A stochastic algorithm for deterministic multistage optimization problems

Abstract: Several attempts to dampen the curse of dimensionnality problem of the Dynamic Programming approach for solving multistage optimization problems have been investigated. One popular way to address this issue is the Stochastic Dual Dynamic Programming method (SDDP) introduced by Perreira and Pinto in 1991 for Markov Decision Processes. Assuming that the value function is convex (for a minimization problem), one builds a non-decreasing sequence of lower (or outer) convex approximations of the value function. Those convex approximations are constructed as a supremum of affine cuts.
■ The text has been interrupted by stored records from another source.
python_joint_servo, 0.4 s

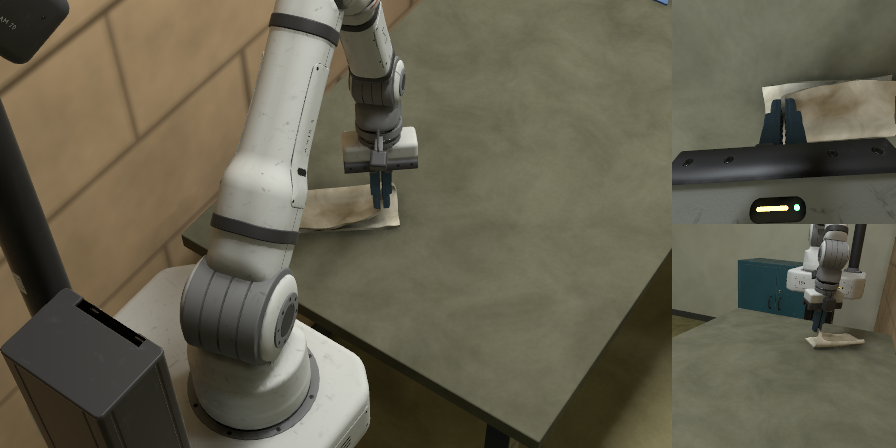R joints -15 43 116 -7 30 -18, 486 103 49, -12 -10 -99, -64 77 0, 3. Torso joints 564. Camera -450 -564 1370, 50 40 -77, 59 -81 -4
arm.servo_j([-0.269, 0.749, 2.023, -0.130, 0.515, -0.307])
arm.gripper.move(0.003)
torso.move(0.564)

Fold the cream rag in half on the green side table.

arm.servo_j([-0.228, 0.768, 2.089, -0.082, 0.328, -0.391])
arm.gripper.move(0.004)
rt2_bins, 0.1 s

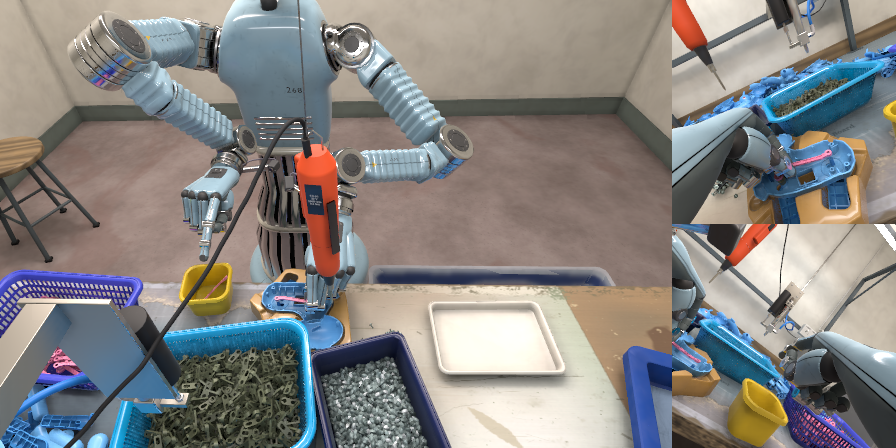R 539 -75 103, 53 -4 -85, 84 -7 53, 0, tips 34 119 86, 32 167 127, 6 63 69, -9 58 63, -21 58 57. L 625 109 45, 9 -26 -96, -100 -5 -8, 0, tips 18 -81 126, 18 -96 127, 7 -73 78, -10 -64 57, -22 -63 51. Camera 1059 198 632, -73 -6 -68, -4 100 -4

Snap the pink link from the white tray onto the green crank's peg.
On continuous time deterministic optimal control problems, assuming that the value function is semiconvex, Zheng Qu, inspired by the work of McEneaney, introduced in 2013 a stochastic max-plus scheme that builds upper (or inner) non-increasing approximations of the value function. In this note, we build a common framework for both the SDDP and a discrete time version of Zheng Qu's algorithm to solve deterministic multistage optimization problems. Our algorithm generates monotone approximations of the value functions as a pointwise supremum, or infimum, of basic (affine or quadratic for example) functions which are randomly selected. We give sufficient conditions on the way basic functions are selected in order to ensure almost sure convergence of the approximations to the value function on a set of interest.